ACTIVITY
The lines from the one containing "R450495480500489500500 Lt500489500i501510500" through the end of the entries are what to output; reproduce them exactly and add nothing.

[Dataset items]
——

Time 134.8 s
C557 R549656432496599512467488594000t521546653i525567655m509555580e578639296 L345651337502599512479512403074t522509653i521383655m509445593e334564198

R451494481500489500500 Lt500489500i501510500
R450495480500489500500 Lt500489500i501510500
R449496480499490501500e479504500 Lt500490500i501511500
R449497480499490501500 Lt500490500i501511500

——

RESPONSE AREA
R450495480500489500500 Lt500489500i501510500
R449496480499490501500e479504500 Lt500490500i501511500
R449497480499490501500 Lt500490500i501511500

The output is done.